User Interface Design an intuitive interface if the model is interactive.
Ease of Use Ensure that the model is user-friendly and accessible to its intended audience.
Ethics Address any ethical concerns related to the model’s application or impact.
Regulations Ensure compliance with relevant laws and regulations.

Including these attributes helps create a robust, reliable, and practical model that effectively serves its intended purpose.

3.5 Predictive versus Explanatory Models

Given a set of inputs, our model will generate an output and we are generally interested in its accuracy. The model need not have a realistic mechanism for how the world works. That is, we may primarily be interested in accurately calculating an output value without the model having any scientific, explanatory power of how different parts of the real-world system interact.

3.5.1 A Historical Example

A historical parallel can be found in the shift from the Ptolemaic to the Copernican model of the solar system. While the Ptolemaic model was predictively accurate for its time, the Copernican model offered a more fundamentally correct explanation of the underlying mechanics.”1.

The existing Ptolemaic model used a geocentric view of the solar system in which the planets and sun orbited the Earth in perfect circles with an epicycle used to explain retrograde motion (as seen in Figure 3.1). Retrograde motion is the term used to describe the apparent, temporarily reversed motion of a planet as viewed from Earth when the Earth is overtaking the other planet in orbit around the sun. Despite a fundamentally flawed underlying theory, the geocentric model was accurate enough to match the observational data for the position of the planets in the sky.

Figure 3.1: In the Ptolemaic solar model, the retrograde motion of the planets was explained by adding an epicycle to the circular orbit around the earth.

Famously, Copernicus came along and said that the sun, not the Earth, should be at the center (a heliocentric model). Earth revolves around the sun! Today, we know this to be a much better description of reality than one in which the Earth arrogantly sits at the center of the universe. However the model was actually slightly less accurate in predicting the apparent position of the planets (to the limits of observational precision at the time)! Why would this be?

First, the Copernican proposal still used perfectly circular orbits with an epicycle adjustment, which we know today to be inaccurate (versus an elliptical orbit consistent with the theory of gravity). Despite being more scientifically correct, it was still not the complete picture.

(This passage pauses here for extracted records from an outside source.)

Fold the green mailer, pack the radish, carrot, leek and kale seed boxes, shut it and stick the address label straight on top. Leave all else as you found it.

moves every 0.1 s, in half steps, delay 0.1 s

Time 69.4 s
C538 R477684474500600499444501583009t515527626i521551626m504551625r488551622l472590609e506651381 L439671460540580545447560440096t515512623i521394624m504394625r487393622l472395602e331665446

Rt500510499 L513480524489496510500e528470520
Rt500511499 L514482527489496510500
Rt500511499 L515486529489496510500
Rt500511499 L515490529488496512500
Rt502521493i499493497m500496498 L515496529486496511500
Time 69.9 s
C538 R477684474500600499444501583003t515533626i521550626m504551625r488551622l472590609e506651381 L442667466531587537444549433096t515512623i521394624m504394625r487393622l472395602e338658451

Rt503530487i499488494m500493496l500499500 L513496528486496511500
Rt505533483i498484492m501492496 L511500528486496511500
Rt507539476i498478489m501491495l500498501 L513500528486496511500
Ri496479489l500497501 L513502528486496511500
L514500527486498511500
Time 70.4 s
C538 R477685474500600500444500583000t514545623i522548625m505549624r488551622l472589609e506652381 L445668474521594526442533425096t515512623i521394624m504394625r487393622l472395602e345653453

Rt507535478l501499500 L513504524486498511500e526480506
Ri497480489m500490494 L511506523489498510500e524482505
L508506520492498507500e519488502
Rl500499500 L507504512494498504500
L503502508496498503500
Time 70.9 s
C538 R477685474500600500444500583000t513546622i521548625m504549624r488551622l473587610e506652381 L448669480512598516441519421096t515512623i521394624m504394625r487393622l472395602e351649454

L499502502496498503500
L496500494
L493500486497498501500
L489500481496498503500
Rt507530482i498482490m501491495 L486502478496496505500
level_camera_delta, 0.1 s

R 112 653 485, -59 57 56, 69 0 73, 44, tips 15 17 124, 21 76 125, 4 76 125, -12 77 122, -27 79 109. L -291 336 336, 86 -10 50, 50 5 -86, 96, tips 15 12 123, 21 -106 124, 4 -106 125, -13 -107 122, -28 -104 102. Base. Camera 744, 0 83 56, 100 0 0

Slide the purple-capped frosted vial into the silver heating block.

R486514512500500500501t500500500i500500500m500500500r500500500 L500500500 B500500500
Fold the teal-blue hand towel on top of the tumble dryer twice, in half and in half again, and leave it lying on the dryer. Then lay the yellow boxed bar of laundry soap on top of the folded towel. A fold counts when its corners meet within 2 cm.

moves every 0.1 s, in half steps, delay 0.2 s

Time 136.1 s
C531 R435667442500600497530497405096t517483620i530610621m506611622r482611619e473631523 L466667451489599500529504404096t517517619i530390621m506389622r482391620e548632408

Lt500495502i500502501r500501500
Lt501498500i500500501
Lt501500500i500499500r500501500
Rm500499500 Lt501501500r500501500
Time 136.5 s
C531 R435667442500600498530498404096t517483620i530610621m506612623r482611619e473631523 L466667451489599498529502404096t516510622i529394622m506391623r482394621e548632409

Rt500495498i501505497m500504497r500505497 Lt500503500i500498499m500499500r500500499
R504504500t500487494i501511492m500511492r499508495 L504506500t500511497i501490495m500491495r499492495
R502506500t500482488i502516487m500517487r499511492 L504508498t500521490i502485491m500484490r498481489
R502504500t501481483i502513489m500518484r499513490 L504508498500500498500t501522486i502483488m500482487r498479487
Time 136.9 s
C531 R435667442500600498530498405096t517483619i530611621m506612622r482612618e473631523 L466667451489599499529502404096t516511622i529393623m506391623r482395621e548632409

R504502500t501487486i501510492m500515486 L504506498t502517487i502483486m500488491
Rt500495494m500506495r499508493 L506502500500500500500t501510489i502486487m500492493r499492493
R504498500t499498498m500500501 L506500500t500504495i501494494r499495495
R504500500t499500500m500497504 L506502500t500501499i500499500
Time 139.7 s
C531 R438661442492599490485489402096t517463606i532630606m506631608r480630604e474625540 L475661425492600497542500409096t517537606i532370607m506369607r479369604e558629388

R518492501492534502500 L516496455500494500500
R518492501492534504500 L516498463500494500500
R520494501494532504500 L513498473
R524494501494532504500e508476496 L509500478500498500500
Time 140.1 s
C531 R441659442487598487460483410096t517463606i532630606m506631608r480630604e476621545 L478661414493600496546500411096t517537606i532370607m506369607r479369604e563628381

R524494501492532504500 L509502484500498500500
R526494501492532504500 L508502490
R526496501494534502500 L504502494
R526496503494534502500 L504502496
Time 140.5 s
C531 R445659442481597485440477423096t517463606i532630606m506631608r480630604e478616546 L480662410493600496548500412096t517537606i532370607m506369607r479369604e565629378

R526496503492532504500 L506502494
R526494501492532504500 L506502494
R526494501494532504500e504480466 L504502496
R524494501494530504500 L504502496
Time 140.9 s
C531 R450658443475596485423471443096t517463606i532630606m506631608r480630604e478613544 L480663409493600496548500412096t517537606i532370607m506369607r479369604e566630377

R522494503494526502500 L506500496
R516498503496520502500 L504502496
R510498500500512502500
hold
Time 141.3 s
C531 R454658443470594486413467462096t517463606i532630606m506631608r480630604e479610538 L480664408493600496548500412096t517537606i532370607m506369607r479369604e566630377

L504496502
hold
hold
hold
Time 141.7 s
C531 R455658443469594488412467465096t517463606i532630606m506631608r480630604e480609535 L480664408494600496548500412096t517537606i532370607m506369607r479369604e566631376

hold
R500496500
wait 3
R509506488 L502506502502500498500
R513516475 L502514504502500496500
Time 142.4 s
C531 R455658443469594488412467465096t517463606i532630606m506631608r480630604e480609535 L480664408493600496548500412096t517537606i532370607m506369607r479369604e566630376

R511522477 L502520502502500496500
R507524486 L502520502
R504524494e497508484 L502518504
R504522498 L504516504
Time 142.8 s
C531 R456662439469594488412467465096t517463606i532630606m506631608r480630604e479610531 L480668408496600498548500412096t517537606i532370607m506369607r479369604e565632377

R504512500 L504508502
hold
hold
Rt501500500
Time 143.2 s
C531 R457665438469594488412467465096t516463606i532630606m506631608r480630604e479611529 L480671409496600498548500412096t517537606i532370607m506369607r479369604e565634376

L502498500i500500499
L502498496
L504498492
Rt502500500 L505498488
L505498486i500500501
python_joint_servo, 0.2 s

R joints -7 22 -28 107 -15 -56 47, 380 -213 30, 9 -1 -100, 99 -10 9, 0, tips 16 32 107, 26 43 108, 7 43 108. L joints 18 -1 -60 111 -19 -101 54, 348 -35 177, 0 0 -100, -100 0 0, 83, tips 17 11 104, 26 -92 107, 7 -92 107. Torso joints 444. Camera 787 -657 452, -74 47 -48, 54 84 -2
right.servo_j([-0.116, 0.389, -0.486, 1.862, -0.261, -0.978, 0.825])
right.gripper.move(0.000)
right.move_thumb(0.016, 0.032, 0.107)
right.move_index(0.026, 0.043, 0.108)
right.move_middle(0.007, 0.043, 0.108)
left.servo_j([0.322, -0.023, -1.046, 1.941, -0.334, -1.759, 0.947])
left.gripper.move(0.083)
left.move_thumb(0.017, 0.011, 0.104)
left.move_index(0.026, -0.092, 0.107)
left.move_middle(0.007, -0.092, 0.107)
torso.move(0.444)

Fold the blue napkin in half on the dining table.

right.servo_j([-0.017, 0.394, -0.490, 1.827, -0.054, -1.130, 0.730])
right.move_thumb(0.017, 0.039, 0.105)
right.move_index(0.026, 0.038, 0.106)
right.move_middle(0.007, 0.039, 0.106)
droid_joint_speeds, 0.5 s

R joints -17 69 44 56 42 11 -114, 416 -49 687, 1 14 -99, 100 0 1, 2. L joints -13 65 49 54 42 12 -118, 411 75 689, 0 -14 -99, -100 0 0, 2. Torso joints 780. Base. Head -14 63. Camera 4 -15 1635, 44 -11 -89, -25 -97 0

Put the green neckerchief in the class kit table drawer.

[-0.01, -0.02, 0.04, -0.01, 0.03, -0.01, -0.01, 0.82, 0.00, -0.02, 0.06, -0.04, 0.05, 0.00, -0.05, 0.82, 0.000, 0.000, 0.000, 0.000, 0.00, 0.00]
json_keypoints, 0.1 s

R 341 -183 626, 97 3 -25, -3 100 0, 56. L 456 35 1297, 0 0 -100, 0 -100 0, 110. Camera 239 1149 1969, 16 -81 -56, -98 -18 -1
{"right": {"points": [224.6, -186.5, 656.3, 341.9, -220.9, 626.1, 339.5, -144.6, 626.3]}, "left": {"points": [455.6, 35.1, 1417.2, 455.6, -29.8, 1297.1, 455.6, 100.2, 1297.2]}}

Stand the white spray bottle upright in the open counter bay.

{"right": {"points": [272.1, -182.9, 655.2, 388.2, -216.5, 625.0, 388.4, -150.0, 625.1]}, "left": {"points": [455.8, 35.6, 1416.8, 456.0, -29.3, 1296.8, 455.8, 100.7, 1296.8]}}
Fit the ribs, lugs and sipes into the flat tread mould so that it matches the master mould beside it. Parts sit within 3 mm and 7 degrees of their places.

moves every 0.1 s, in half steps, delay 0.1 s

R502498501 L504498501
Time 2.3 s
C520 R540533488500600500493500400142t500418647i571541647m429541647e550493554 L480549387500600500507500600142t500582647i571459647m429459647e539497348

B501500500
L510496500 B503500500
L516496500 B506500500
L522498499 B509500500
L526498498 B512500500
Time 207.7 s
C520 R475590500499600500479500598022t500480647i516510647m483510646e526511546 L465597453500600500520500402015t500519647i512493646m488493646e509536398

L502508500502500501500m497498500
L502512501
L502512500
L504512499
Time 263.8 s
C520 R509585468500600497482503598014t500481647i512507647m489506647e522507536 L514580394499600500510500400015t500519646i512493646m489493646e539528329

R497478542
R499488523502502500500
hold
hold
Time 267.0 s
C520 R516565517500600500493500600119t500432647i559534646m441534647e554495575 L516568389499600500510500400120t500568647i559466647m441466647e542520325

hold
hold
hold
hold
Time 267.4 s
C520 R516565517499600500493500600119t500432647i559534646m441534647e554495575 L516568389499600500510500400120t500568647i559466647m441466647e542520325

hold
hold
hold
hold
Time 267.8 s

Second, the geocentric model was already very accurate because it was essentially a Taylor series approximation which described, to sufficient observational accuracy, the apparent position of the planet relative to the Earth. The heliocentric model was effectively a re-parameterization of the orbital approximation.

Third, we have considered a limited criteria for which we are evaluating the model for accuracy, namely apparent position of the planets. It’s not until we contemplate other observational data that the Copernican model would demonstrate greater modeling accuracy: apparent brightness of the planets as they undergo retrograde motion and angular relationship of the planets to the sun.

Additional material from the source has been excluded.